With the above construction, when an arm short circuit occurs, the arm short circuit detection signal is transmitted, and the output of the inverting gate 19 becomes "0". At this time, if the reverse voltage period is γ1 or more, the flip-flop 18 is reset. Therefore, if the reverse voltage period is γ1 or less, the flip-flop 18 is not reset and the output remains "1" because no protection pulse is output. Becomes Therefore, when forward voltage is applied to the thyristor again and FV signal comes,
Since both inputs of the switch 21 are "1", the output thereof is "1", and the mono-multivibrator 22 operates to output the protection pulse. Further, the output of the AND gate 21 becomes a set signal of the flip-flop 24. Since the output of the flip-flop 24 is ANDed with the FV signal, after the protection gate pulse is output once after the arm short circuit,
The situation in which the protection gate pulse is output whenever the FV signal comes in is until the AC side circuit breaker of the thyristor converter trips, that is, the flip-flop 24 by the CB TRIP.
Continues until is reset.

As described above, an arm short circuit occurs,
If the reverse voltage period is shorter than .gamma.1 after passing one wave of fault current, according to the invention, a protective gate pulse is issued. The value of γ1 is selected according to the condition that the junction temperature of the thyristor after the fault current is applied is high.
It can always be protected in larger situations where a protective gate pulse is needed.

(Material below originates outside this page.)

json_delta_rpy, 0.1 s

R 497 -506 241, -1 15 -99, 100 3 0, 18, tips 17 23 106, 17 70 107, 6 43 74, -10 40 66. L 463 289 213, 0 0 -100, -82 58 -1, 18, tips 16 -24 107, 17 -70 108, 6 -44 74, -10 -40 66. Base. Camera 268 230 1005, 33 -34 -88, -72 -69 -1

Furthermore, an arm short circuit occurs and the protection gate
After the occurrence of the gate pulse, if the forward voltage is applied until the breaker trips, the gate pulse is always output, so the thyristor is not deteriorated by the forward voltage.

Although the arm short circuit has been described above, the same applies to a DC short circuit. Although only one thyristor is shown in FIG. 1 as a representative, when a plurality of FV and RV signals are output to a plurality of thyristors, they are OR-combined and their outputs are explained here. FV or RV
It may be used as a signal. The first and second protection pulse generating means are not limited to the logic circuit shown in FIG. 1 and can be implemented with various design changes.

[0022]

As described above, according to the present invention,
It is possible to provide a thyristor converter protection device that can reliably protect a thyristor even when the margin angle is insufficient when a system short circuit occurs.

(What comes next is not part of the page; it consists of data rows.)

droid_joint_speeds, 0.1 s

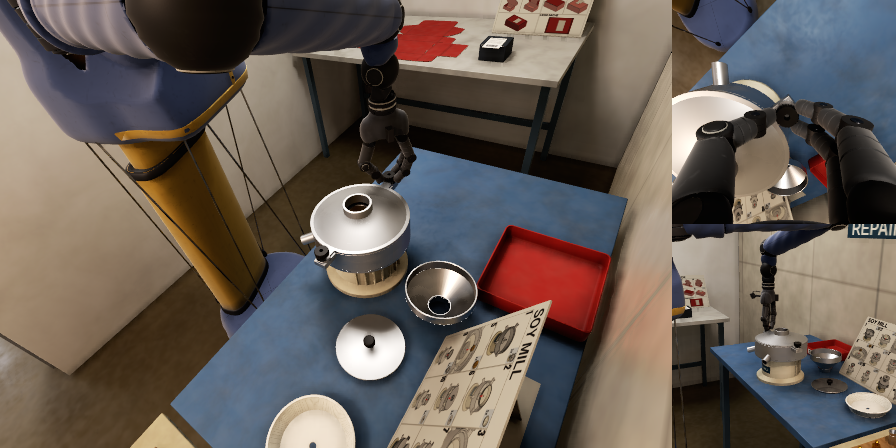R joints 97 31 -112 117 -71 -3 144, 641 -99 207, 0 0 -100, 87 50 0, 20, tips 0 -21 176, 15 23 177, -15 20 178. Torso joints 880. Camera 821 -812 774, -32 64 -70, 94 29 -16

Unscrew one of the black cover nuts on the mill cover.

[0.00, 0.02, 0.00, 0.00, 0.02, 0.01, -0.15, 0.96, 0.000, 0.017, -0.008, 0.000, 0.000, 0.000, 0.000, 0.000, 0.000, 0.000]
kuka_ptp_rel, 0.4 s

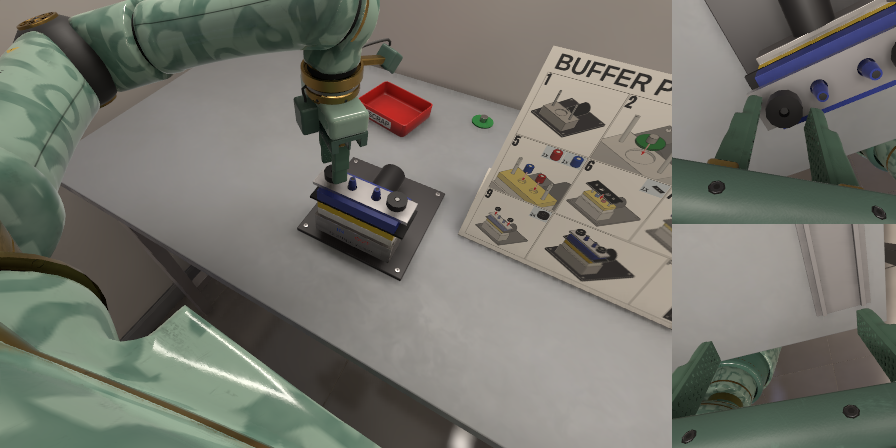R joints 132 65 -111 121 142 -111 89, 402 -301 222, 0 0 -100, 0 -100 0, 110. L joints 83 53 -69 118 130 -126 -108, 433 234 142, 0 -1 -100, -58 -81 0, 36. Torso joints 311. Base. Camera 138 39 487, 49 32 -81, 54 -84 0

[Brief description of drawings]

FIG. 1 is a configuration diagram showing an embodiment of the present invention.

FIG. 2 is a configuration diagram of a conventional device.

FIG. 3 is a waveform diagram for explaining a protection operation of the thyristor converter.

[Explanation of symbols]

1 ... Thyristor 4 ... LED for forward voltage and reverse voltage 6 ... Light guide 8,9,18,24 ... Flip-flop 20,23 ... Ogate 10,21,25 ... And gate

Claims (1)

[Claims] 1. An arm constituting a thyristor converter is composed of at least a plurality of series-connected thyristors,
When the reverse voltage application period after the end of the conduction period of the arm is less than or equal to a predetermined value, protection of the thyristor converter provided with a protection means for generating a protection gate pulse each time a forward voltage is applied to the arm after the conduction period ends In the device, when an excessive current flows in the thyristor converter, when the reverse voltage application period after the end of the conduction period of the arm is equal to or less than a desired value larger than the predetermined value, the arm after the conduction period ends. A first protection pulse generating means for generating a protection gate pulse when a forward voltage is applied to the first protection pulse generating means, and the AC side circuit breaker of the thyristor converter when the first protection pulse generating means operates. A protection device for a thyristor converter, comprising a second protection pulse generating means for generating a protection gate pulse each time a forward voltage is applied to the arm until a trip occurs.